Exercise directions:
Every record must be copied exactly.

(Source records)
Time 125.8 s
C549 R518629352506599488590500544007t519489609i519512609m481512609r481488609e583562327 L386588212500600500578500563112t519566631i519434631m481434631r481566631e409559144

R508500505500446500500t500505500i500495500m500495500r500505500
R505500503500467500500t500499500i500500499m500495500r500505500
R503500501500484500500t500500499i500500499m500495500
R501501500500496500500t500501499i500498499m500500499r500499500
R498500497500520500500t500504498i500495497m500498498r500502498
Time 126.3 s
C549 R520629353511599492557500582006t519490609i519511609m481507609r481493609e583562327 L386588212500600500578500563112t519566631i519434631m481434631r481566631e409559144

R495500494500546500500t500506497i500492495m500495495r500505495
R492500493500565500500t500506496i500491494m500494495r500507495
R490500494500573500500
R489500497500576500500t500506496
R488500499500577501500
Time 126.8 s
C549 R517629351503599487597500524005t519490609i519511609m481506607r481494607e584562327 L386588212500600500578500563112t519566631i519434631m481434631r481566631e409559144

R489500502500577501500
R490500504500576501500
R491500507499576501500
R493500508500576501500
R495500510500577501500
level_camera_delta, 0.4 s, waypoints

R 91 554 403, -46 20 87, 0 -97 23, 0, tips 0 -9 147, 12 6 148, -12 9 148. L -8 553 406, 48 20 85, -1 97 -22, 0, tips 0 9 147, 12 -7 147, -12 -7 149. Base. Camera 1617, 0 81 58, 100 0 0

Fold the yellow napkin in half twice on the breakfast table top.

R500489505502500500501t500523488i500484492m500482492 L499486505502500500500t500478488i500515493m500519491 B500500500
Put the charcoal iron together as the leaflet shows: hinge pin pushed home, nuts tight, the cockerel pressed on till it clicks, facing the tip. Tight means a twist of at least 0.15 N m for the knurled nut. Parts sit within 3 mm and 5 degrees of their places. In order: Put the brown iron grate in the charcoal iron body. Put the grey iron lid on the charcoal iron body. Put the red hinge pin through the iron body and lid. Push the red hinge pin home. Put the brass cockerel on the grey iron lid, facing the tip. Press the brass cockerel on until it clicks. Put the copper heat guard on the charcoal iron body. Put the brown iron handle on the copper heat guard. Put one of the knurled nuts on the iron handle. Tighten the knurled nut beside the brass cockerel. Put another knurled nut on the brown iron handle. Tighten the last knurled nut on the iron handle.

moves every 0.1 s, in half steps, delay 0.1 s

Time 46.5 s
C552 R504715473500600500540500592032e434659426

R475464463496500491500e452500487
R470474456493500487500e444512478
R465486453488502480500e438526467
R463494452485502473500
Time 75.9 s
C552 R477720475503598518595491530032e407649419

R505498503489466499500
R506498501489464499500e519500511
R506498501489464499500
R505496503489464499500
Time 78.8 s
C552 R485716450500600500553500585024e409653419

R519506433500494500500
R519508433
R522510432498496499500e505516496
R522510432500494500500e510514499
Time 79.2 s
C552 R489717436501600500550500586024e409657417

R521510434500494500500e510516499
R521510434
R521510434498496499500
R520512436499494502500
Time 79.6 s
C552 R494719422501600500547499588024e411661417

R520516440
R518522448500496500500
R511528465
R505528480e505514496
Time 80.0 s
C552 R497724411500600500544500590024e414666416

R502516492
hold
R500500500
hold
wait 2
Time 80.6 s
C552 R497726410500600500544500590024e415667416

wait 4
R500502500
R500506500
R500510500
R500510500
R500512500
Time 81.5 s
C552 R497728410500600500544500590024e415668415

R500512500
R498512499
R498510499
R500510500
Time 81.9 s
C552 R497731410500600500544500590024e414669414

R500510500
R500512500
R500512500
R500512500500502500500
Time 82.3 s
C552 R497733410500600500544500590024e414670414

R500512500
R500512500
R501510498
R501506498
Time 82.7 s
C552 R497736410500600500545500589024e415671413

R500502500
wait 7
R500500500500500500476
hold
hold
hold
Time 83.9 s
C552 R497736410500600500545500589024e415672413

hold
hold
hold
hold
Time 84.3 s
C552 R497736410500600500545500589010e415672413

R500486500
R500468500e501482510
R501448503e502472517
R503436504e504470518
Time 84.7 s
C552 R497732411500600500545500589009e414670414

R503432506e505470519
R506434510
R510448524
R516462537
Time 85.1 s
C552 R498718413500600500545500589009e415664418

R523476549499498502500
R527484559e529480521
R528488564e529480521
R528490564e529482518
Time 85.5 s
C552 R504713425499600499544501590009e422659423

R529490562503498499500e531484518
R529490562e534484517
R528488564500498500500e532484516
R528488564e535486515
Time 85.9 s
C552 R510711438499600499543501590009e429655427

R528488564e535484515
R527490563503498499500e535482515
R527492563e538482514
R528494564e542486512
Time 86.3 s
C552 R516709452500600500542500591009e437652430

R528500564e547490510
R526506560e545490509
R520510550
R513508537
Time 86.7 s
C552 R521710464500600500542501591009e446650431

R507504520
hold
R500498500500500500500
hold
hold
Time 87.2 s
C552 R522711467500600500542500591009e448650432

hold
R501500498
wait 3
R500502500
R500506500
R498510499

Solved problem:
Time 125.8 s
C549 R518629352506599488590500544007t519489609i519512609m481512609r481488609e583562327 L386588212500600500578500563112t519566631i519434631m481434631r481566631e409559144

R508500505500446500500t500505500i500495500m500495500r500505500
R505500503500467500500t500499500i500500499m500495500r500505500
R503500501500484500500t500500499i500500499m500495500
R501501500500496500500t500501499i500498499m500500499r500499500
R498500497500520500500t500504498i500495497m500498498r500502498
Time 126.3 s
C549 R520629353511599492557500582006t519490609i519511609m481507609r481493609e583562327 L386588212500600500578500563112t519566631i519434631m481434631r481566631e409559144

R495500494500546500500t500506497i500492495m500495495r500505495
R492500493500565500500t500506496i500491494m500494495r500507495
R490500494500573500500
R489500497500576500500t500506496
R488500499500577501500
Time 126.8 s
C549 R517629351503599487597500524005t519490609i519511609m481506607r481494607e584562327 L386588212500600500578500563112t519566631i519434631m481434631r481566631e409559144

R489500502500577501500
R490500504500576501500
R491500507499576501500
R493500508500576501500
R495500510500577501500
level_camera_delta, 0.4 s, waypoints

R 91 554 403, -46 20 87, 0 -97 23, 0, tips 0 -9 147, 12 6 148, -12 9 148. L -8 553 406, 48 20 85, -1 97 -22, 0, tips 0 9 147, 12 -7 147, -12 -7 149. Base. Camera 1617, 0 81 58, 100 0 0

Fold the yellow napkin in half twice on the breakfast table top.

R500489505502500500501t500523488i500484492m500482492 L499486505502500500500t500478488i500515493m500519491 B500500500
Put the charcoal iron together as the leaflet shows: hinge pin pushed home, nuts tight, the cockerel pressed on till it clicks, facing the tip. Tight means a twist of at least 0.15 N m for the knurled nut. Parts sit within 3 mm and 5 degrees of their places. In order: Put the brown iron grate in the charcoal iron body. Put the grey iron lid on the charcoal iron body. Put the red hinge pin through the iron body and lid. Push the red hinge pin home. Put the brass cockerel on the grey iron lid, facing the tip. Press the brass cockerel on until it clicks. Put the copper heat guard on the charcoal iron body. Put the brown iron handle on the copper heat guard. Put one of the knurled nuts on the iron handle. Tighten the knurled nut beside the brass cockerel. Put another knurled nut on the brown iron handle. Tighten the last knurled nut on the iron handle.

moves every 0.1 s, in half steps, delay 0.1 s

Time 46.5 s
C552 R504715473500600500540500592032e434659426

R475464463496500491500e452500487
R470474456493500487500e444512478
R465486453488502480500e438526467
R463494452485502473500
Time 75.9 s
C552 R477720475503598518595491530032e407649419

R505498503489466499500
R506498501489464499500e519500511
R506498501489464499500
R505496503489464499500
Time 78.8 s
C552 R485716450500600500553500585024e409653419

R519506433500494500500
R519508433
R522510432498496499500e505516496
R522510432500494500500e510514499
Time 79.2 s
C552 R489717436501600500550500586024e409657417

R521510434500494500500e510516499
R521510434
R521510434498496499500
R520512436499494502500
Time 79.6 s
C552 R494719422501600500547499588024e411661417

R520516440
R518522448500496500500
R511528465
R505528480e505514496
Time 80.0 s
C552 R497724411500600500544500590024e414666416

R502516492
hold
R500500500
hold
wait 2
Time 80.6 s
C552 R497726410500600500544500590024e415667416

wait 4
R500502500
R500506500
R500510500
R500510500
R500512500
Time 81.5 s
C552 R497728410500600500544500590024e415668415

R500512500
R498512499
R498510499
R500510500
Time 81.9 s
C552 R497731410500600500544500590024e414669414

R500510500
R500512500
R500512500
R500512500500502500500
Time 82.3 s
C552 R497733410500600500544500590024e414670414

R500512500
R500512500
R501510498
R501506498
Time 82.7 s
C552 R497736410500600500545500589024e415671413

R500502500
wait 7
R500500500500500500476
hold
hold
hold
Time 83.9 s
C552 R497736410500600500545500589024e415672413

hold
hold
hold
hold
Time 84.3 s
C552 R497736410500600500545500589010e415672413

R500486500
R500468500e501482510
R501448503e502472517
R503436504e504470518
Time 84.7 s
C552 R497732411500600500545500589009e414670414

R503432506e505470519
R506434510
R510448524
R516462537
Time 85.1 s
C552 R498718413500600500545500589009e415664418

R523476549499498502500
R527484559e529480521
R528488564e529480521
R528490564e529482518
Time 85.5 s
C552 R504713425499600499544501590009e422659423

R529490562503498499500e531484518
R529490562e534484517
R528488564500498500500e532484516
R528488564e535486515
Time 85.9 s
C552 R510711438499600499543501590009e429655427

R528488564e535484515
R527490563503498499500e535482515
R527492563e538482514
R528494564e542486512
Time 86.3 s
C552 R516709452500600500542500591009e437652430

R528500564e547490510
R526506560e545490509
R520510550
R513508537
Time 86.7 s
C552 R521710464500600500542501591009e446650431

R507504520
hold
R500498500500500500500
hold
hold
Time 87.2 s
C552 R522711467500600500542500591009e448650432

hold
R501500498
wait 3
R500502500
R500506500
R498510499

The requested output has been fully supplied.